Quarantine: Should I stay or should I go?

Analysing the characteristics of the SARS-CoV-2 virus makes it possible to estimate the length of quarantine that reduces the impact on society and the economy, while minimising infections.
  1. Mirjam Kretzschmar  Is a corresponding author
  2. Johannes Müller
  1. University Medical Center Utrecht, Utrecht University, Netherlands
  2. Department of Mathematics, Technical University of Munich, Germany
  3. Institute for Computational Biology, Helmholtz Center Munich, Germany

The COVID-19 pandemic started just over a year ago, so there is a good chance that you have been in quarantine because you or one of your family, friends or colleagues tested positive for SARS-CoV-2. But how long should a person stay in quarantine before they can safely mix with others without posing a threat? Many countries implemented a 14 day quarantine period during the first wave of the pandemic, but it turned out that adherence to quarantine declined towards the end of this period (CDC, 2021; ECDC, 2020; Quilty et al., 2021; Steens et al., 2020). In many cases, this was because people could not afford to miss work for such a long time (Wright et al., 2020). If large numbers of people need to quarantine, this will impact productivity and be costly for the economy. At the same time, it is not clear that longer quarantines actually prevent many new infections. Because of this, many countries shortened their quarantines to ten days, and some allow release even earlier if individuals test negative before that time.
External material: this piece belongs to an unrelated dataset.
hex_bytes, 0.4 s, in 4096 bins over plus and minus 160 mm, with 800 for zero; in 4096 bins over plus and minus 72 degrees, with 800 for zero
But, what is the optimal duration of quarantine that still ensures an effective control of SARS-CoV-2 transmission, while minimizing the individual and societal impact? Now, in eLife, Peter Ashcroft (ETH Zurich), Sebastian Bonhoeffer (ETH) and colleagues – Sonja Lehtinen (ETH), Daniel Angst (ETH) and Nicola Low (University of Bern) – report how they have used mathematical modelling to address this question (Ashcroft et al., 2021).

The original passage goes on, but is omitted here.